Histoire : événements, causalités et personnages
Les cartes les plus utiles en histoire : dates et événements clés avec contexte (pas seulement la date), personnages importants et leur rôle précis, relations de causalité entre événements, concepts historiographiques. Le format le plus efficace n'est pas « Quelle est la date de X ? » — c'est « Qu'est-ce que X ? » avec une réponse qui contextualise.
Exemple : « Qu'est-ce que la Révolution de 1848 ? » → Vague révolutionnaire qui touche toute l'Europe (France, Autriche, Allemagne, Italie). En France : renversement de Louis-Philippe, proclamation de la IIe République, premières élections au suffrage universel masculin, révolte des ateliers nationaux en juin. La réponse inclut le contexte et les conséquences, pas seulement une définition sèche.
En histoire contemporaine (XXe-XXIe siècles), les cartes sur les relations entre événements sont particulièrement précieuses : Comment la crise de 1929 a-t-elle contribué à la montée du nazisme ? Quel lien entre la décolonisation et la Guerre froide ? Ces cartes développent une pensée historique, pas seulement une mémoire des dates.
Géographie : localisations, données et géopolitique
Capitales et pays (avec région et voisins), localisations relatives des zones géopolitiques importantes, données démographiques et économiques de référence, géographie physique (grands fleuves, reliefs, mers), géopolitique contemporaine. Une carte de géographie utile inclut toujours un ancrage spatial mental : mémoriser que Tbilissi est la capitale de la Géorgie est plus efficace en visualisant la position du pays entre la Russie, la Turquie, l'Arménie et l'Azerbaïdjan.
Les cartes géopolitiques sont particulièrement riches : Quels sont les membres permanents du Conseil de sécurité de l'ONU ? → États-Unis, Russie, Chine, France, Royaume-Uni — avec droit de veto. Pourquoi l'Inde n'est-elle pas membre permanent ? → contexte historique (ONU fondée en 1945, avant la décolonisation). Ces cartes connectent géographie, histoire et relations internationales.

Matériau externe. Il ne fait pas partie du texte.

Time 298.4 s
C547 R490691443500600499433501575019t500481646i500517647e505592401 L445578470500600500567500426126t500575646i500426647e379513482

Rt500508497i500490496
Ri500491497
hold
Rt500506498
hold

Sciences : principes, découvertes et ordres de grandeur
Les grandes découvertes et leurs auteurs avec les dates, les principes fondamentaux de la physique et de la biologie, les ordres de grandeur qui permettent de raisonner (vitesse de la lumière, distance Terre-Soleil, nombre d'espèces connues), les mécanismes biologiques et physiques clés.

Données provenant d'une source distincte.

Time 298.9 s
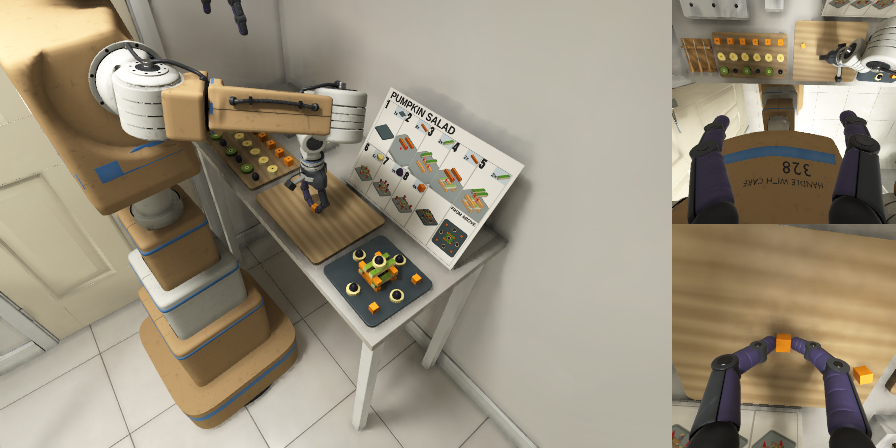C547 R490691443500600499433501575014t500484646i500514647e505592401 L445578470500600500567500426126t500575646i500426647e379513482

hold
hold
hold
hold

Les cartes de sciences les plus mémorables expliquent un phénomène du quotidien : Pourquoi le ciel est-il bleu ? → diffusion Rayleigh, les courtes longueurs d'onde (bleu) diffusées plus que les longues (rouge). Pourquoi les objets tombent-ils à la même vitesse dans le vide ? → principe d'équivalence, la masse inertielle et la masse gravitationnelle sont identiques (Galilée, confirmé par Einstein). Ces cartes sont mémorables parce qu'elles répondent à une vraie curiosité.
Économie : auteurs, indicateurs et mécanismes
Les auteurs et théories majeures (Smith, Ricardo, Keynes, Friedman, Hayek), les indicateurs économiques de référence et leur signification (PIB, IPC, taux de chômage, balance des paiements, indice Gini), les données macro actualisées, les institutions et leur rôle (FMI, BCE, OMC, Banque mondiale).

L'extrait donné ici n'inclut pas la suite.